For adding new GTK widgets with functionality you mostly have to touch the
following files:
* [builder.xml](./../data/Gtk/builder.xml): this defines the main GUI widgets which are static, use the [glade editor](http://glade.gnome.org) to add stuff
* [HSFM.GUI.Gtk.Data](./../src/HSFM/GUI/Gtk/Data.hs): add the widget to e.g. the MyGUI type so we can access it throughout the GTK call stack
* [HSFM.GUI.Gtk.MyGUI](./../src/HSFM/GUI/Gtk/MyGUI.hs): add initializers for the GUI buttons to be fetched from the GTK builder.xml file
* [HSFM.GUI.Gtk.Callbacks](./../src/HSFM/GUI/Gtk/Callbacks.hs): define the callbacks and the actual functionality here
## Concepts
### Path safety
Paths are usually represented in haskell libraries as `type FilePath = String`.

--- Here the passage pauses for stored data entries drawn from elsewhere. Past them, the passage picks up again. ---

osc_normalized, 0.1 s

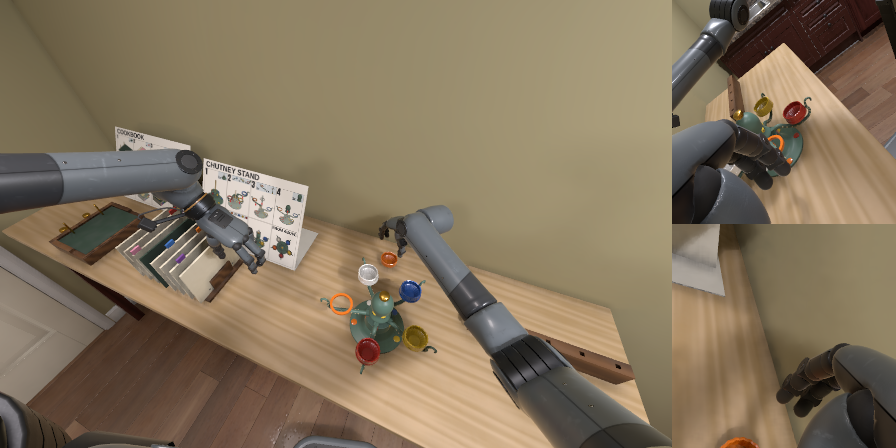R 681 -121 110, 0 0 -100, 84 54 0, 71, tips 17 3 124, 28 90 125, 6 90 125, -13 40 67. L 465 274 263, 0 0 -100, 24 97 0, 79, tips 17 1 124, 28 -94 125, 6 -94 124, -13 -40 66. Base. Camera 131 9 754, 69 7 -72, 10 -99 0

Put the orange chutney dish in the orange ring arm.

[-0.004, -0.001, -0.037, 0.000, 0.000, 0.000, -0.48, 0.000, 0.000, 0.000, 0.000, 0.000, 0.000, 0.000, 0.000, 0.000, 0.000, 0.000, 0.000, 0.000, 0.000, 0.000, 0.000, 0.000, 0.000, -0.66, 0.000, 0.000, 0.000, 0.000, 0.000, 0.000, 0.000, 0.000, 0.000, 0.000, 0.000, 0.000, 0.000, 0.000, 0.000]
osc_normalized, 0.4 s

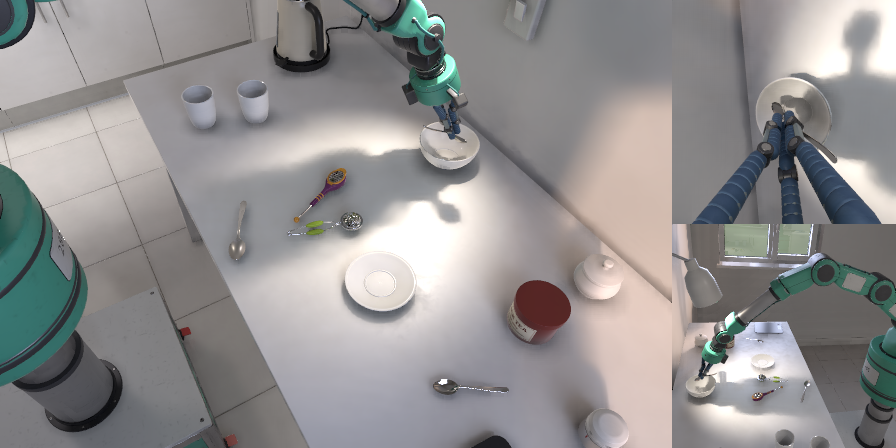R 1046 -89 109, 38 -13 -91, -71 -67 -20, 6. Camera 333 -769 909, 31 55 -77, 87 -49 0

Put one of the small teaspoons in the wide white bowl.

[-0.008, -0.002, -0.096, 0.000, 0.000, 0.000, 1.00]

This is bad, because of a number of reasons:
* encoding issues, since the low-level representation of filepaths is in fact an array of C chars
* weak typing... we could pass arbitrary invalid/malicious filepaths or other random strings
* no information about any property at type level (e.g. is it an absolute path?)
* no filepath constructors that do sanity checks and proper parsing
* no guarantee whether the filepath is normalised or not or even valid
Because of that, the solution is:
* use `ByteString` under the hood
* wrap it inside `Path t` where `t` can be either `Abs` (for absolute), `Rel` (for relative) or `Fn` (for filename)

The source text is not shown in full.